An AUI scene must be limited in the number of these widgets it can handle, with limitations being both real (up to the limit of the number of 3D sound sources that the sound hardware can generate and mix together), and virtual (where additional sources at different locations can be mixed in if they take turns being silent).

The audio output system associated with a single speaker-set must be (at least) double threaded. The low-level output thread, lets call it DAPump() should be highly real-time and should basically be a copying function; it should have an output buffer size and loop time-scale equivalent to only 30 to 100ms of audio. On the other hand the higher-level output buffer manager, let's call it the DAMixer(), can schedule long sequences into the current audio output flow. With an infrastructure like this, when a generic AUI API program calls a function to D/A a buffer of samples, it effectively calls a DAMixer() method mixer giving it a pointer to a buffer in memory and instructions as to how to mix it in (volume, delay or priority, 3D location, sample-rate). The mixer then mixes that signal into its output buffer, shared with the DAPump(), and the DAPump thread, because it is real-time, starts sending out the audio with the new stuff mixed in, within 30-100ms.

API

The API should include widget-specific functions:

to create an aui-widget,
to associate it with a 3D location,
to associate it with a sound source whether that is
- a file or
- a stream socket to which audio will be sent
to change its 3D location whether in absolute position terms or as relative rotation/translation instantaneously or gradually along some trajectory
to control playback:
- start
- stop
- pause
- flush
- seek

The API should also include widget-group functions to create a group of widgets which can be manipulated as a set, (corresponding in some ways to the concept of container windows in GUIs) along with corresponding joint manipulation functions:

joint volume control,
joint rotation or translation in the space
possibly, manipulation of those controls that are shared among the member widgets.

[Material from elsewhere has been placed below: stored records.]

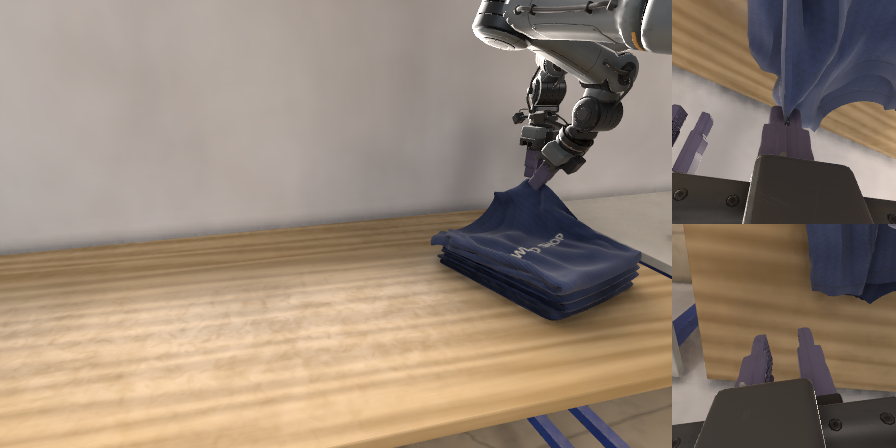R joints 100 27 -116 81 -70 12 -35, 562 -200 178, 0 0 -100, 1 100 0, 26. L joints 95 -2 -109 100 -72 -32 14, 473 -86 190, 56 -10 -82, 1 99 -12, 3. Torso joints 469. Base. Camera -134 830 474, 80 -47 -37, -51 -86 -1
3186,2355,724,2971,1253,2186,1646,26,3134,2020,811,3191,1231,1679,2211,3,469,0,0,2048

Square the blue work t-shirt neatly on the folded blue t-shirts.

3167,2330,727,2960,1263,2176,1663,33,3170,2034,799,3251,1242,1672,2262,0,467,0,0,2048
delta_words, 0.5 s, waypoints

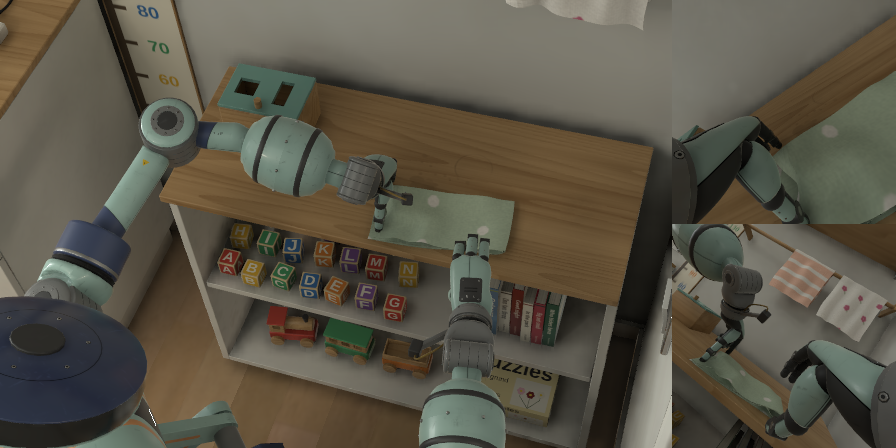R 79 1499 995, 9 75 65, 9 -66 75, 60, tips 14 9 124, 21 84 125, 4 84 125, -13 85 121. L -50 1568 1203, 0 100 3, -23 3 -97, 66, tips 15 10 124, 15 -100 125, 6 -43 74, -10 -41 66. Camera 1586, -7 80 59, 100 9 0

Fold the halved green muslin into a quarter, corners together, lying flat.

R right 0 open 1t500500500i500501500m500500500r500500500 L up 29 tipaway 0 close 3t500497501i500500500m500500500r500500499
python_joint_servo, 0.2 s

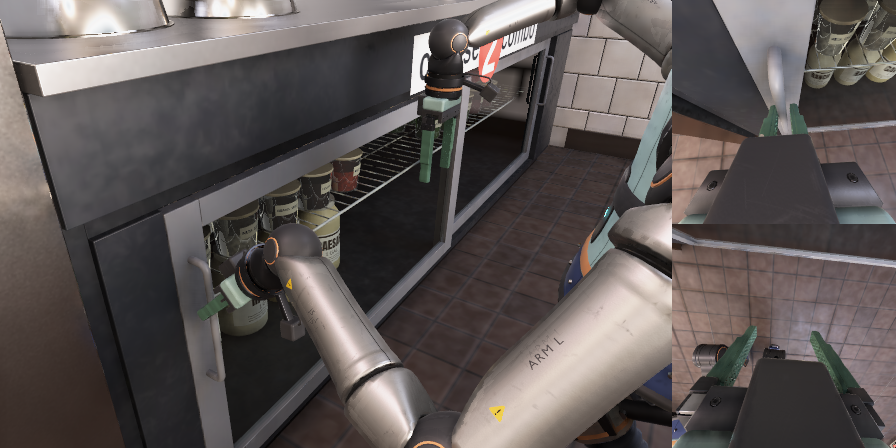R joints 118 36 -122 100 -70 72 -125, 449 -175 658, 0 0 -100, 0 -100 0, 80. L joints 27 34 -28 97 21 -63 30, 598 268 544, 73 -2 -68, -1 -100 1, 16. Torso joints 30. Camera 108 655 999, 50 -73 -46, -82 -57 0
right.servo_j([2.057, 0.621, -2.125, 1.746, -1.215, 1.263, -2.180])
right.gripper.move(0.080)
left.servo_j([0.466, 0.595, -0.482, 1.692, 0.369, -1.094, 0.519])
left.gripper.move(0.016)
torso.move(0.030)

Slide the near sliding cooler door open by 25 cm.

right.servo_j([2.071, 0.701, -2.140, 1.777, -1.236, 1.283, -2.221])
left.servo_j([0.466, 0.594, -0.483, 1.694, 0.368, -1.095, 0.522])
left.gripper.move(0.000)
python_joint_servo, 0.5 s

A natural grouping is the set of widgets which take turns being silent while the others in the group have their audio signal presented. Turntaking rules for a group should be established, including time-slicing and ordering. For ordering, the order in which a widget is added to a group is its playback order in the sequence of widgets in the group. For time-slicing there are various approaches which might be supported:

"microsoft multitasking", i.e., play-until-done-then-go-to-next,
fixed-cycle time-slicing where N widgets each take C/N seconds to complete a regular cycle of C seconds duration,
demand-fixed time-slicing, where each widget in the group specifies its desired playback duration (equivalent to MSMT but the sound source may not entirely complete)
demand-weighted fixed-cycle time-slicing where N widgets each state their weight Wi, and a fixed cycle of C seconds is divided among the widgets in proportion to their stated weight

The infrastructure underneath the API needs

a) to suck down the audio media stream from the various sources associated with each widget, subject to the widgets' playback state,
b) to synthesize a 2 or more dimensional (for stereo or multi-speaker presentation) audio signal which "displays" the stream at the target location in space, and
c) to mix these signals using the widget's volume control feature.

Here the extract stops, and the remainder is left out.